弁護士ドラマでよく見る刑事事件~被疑者国選1

「容疑者」は法律用語ではありません

皆さん、こんにちは。弁護士の石川アトムです。

今回も前回の記事に引き続き、刑事事件について、弁護士ってこういう仕事をしているんだよ、という観点からお話をしたいと思います。

前回の記事では、主として、私選弁護人と国選弁護人についてお話をしました。

今回の記事では、国選弁護人に関連する「被疑者国選」という制度についてお話をします。

なお、今回の記事は、基本的に、弁護士石川が所属する静岡県弁護士会の静岡支部での取扱いを前提としたものです。

他支部、他県での取扱いは異なる場合がありますので、ご了承ください。

さて、「被疑者」国選という制度を紹介する前に、まず、「被疑者」とは何かということについてお話します。

「被疑者」というのは、警察や検察から、何か犯罪行為を行ったのではないかということで、捜査の対象となっている人のことを言います。

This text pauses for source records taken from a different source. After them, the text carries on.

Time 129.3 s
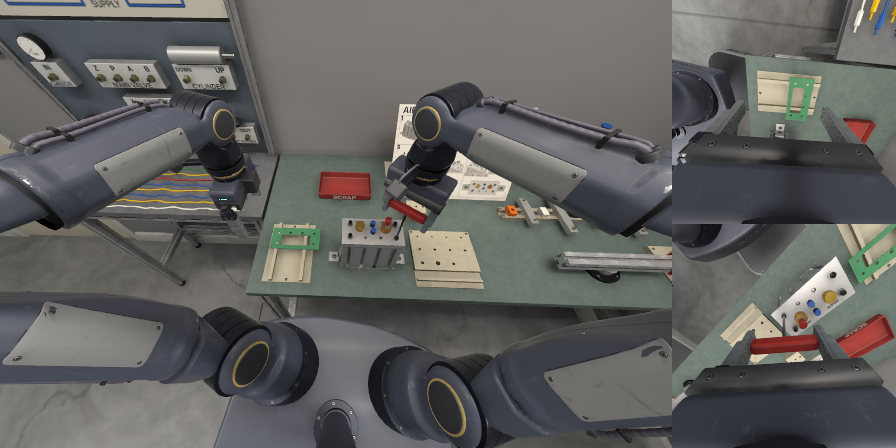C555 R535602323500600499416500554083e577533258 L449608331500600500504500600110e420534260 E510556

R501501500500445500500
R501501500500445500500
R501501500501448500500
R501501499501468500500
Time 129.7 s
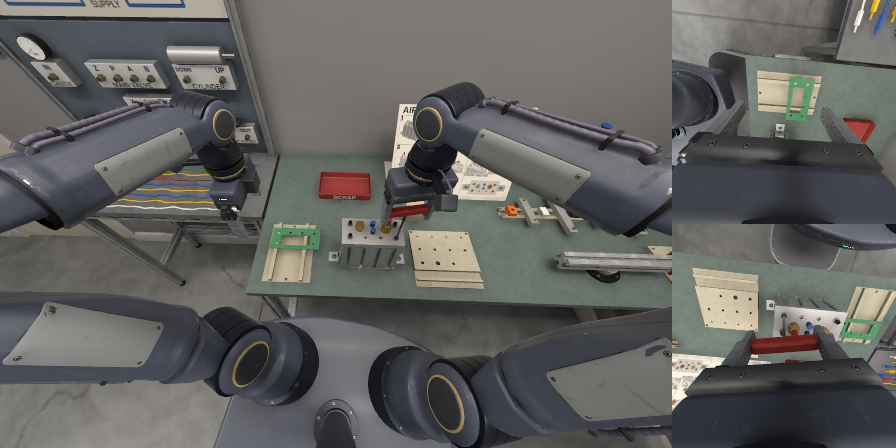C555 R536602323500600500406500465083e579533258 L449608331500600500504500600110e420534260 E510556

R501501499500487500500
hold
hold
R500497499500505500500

ただし、捜査の対象となっている人が刑事裁判にかけられると、その人は「被告人」と呼ばれることになります。

警察や検察で捜査の対象となっていて、刑事裁判になる前の人が「被疑者」、刑事裁判に掛けられた人が「被告人」ということです。

テレビのニュースなどでは、よく「容疑者」という言葉が使われますが、「容疑者」は、いわゆる法律用語ではありません。

私が聞いたところによると、マスコミが、「被疑者」と「被害者」の音が似ていて混同しやすいため、「容疑者」と「被害者」という呼び方をするようになったとかならなかったとか・・・。

被疑者国選って何ですか

警察や検察で捜査の対象となっていて、刑事裁判になっていない人のことを「被疑者」と呼びます。

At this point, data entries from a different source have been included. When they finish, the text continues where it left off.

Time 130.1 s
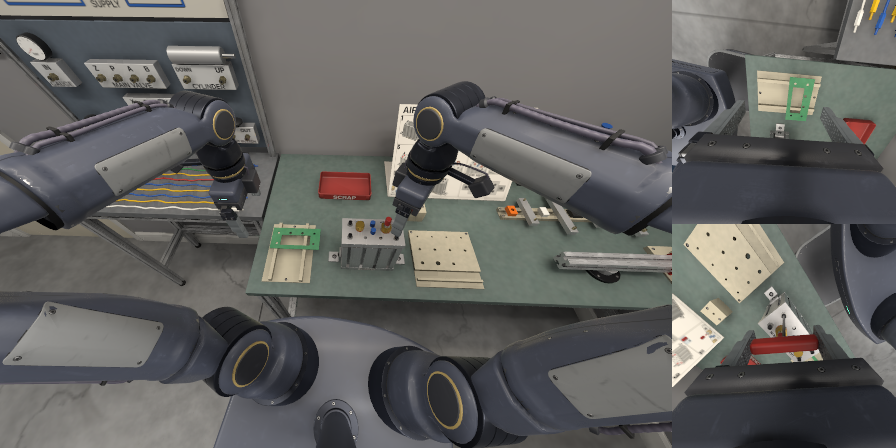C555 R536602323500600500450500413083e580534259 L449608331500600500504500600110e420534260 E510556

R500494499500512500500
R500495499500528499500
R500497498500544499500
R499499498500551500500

そうしますと、「被疑者国選」というのは、警察や検察から捜査の対象とされている人に付く、国が選んだ弁護人ということになりそうです。

しかし、捜査の対象となっている人に「被疑者国選」が選ばれるためには、もう少し別の要件も必要です。

その要件の一つが、裁判所によって「勾留」の裁判を受けていることです。

「勾留」というのは、警察署の留置場や拘置所に捕まえたままにしておく、という裁判所の決定のことです。

裁判に掛けられる前の「勾留」、つまり、被疑者段階での「勾留」の期間は、最長10日間(1回に限り10日間の延長あり)です。

たとえば、Aさんが、万引きをして逮捕されたとします。

検察官は、Aさんについて、逮捕のときから最長でも72時間以内に「勾留」の請求をするかどうかを決めなければいけません。

「勾留」の請求が裁判所によって認められると、「勾留」の決定があった日を含め、最長10日間

(1回に限り10日間の延長あり)捕まったままの状態になります。

国選弁護人を選任することができるのは、この「勾留」が認められた時点からです。

逆に言うと、私選弁護人を選任しない限り、「勾留」決定がされる前には、弁護人は付かないということです。

被疑者国選が選ばれるまでの流れ

本項目については、弁護士石川が実際の業務内容を見たわけではないため、石川の想像が入るところで、ここに書かれている内容が全て正しいかどうかは保証できません。

先ほどお話したように、検察官が「勾留」の請求を行い、裁判所が「勾留」の決定を出すと(裁判所が「勾留」の決定を出さないこともあり、その場合、被疑者はその時点で釈放されます)、「勾留」されてしまった「被疑者」は、その他の一定の要件をクリアしたうえで、国選弁護人(被疑者国選)を付けることができます。

国選弁護人の希望があると、おそらく裁判所から法テラスという機関に、被疑者の氏名、生年月日、行ったと疑われている犯罪の内容等とともに、国選弁護人の選任を希望しているという連絡が行きます。

そのような連絡を受けた法テラスは、その日に、国選弁護事件を担当することが予定されている弁護士に連絡を取り、その弁護士が国選弁護事件を受けられるかどうかの確認をします。

「国選弁護事件を担当することが予定されている弁護士」が誰なのかということについて、静岡県弁護士会の静岡支部では、1日ごとに予め担当者が定められています。

1月21日はX弁護士、1月22日はY弁護士、1月23日はZ弁護士といった具合です。

私の記憶が正しければ、少なくとも静岡支部では、法テラスから連絡を受けた弁護士は、当該被疑者との利益相反などがない限り、基本的に、被疑者国選を受けられるかという打診を受けた事件については受任しなければいけないというルールになっていたはずです。

国選弁護事件の場合、被疑者側に弁護人を選ぶ権利がないことは、前回の記事で申し上げましたが、事件を受ける弁護士の側でも、基本的に拒否権は無かったはずです。

事件の配点を受ける弁護士の側でも(少なくとも静岡では)、性犯罪の事件はやりたくないから受けないとか、遠い警察署は大変だから受けないとか、そういったことは許されなかったはずです。